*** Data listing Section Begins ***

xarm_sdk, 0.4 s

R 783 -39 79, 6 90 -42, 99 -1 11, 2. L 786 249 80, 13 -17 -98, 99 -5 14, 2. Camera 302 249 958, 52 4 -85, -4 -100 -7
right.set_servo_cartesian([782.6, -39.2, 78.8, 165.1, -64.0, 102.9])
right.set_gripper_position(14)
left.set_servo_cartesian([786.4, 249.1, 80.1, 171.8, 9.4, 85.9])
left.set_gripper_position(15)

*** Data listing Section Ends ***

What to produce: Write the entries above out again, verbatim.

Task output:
xarm_sdk, 0.4 s

R 783 -39 79, 6 90 -42, 99 -1 11, 2. L 786 249 80, 13 -17 -98, 99 -5 14, 2. Camera 302 249 958, 52 4 -85, -4 -100 -7
right.set_servo_cartesian([782.6, -39.2, 78.8, 165.1, -64.0, 102.9])
right.set_gripper_position(14)
left.set_servo_cartesian([786.4, 249.1, 80.1, 171.8, 9.4, 85.9])
left.set_gripper_position(15)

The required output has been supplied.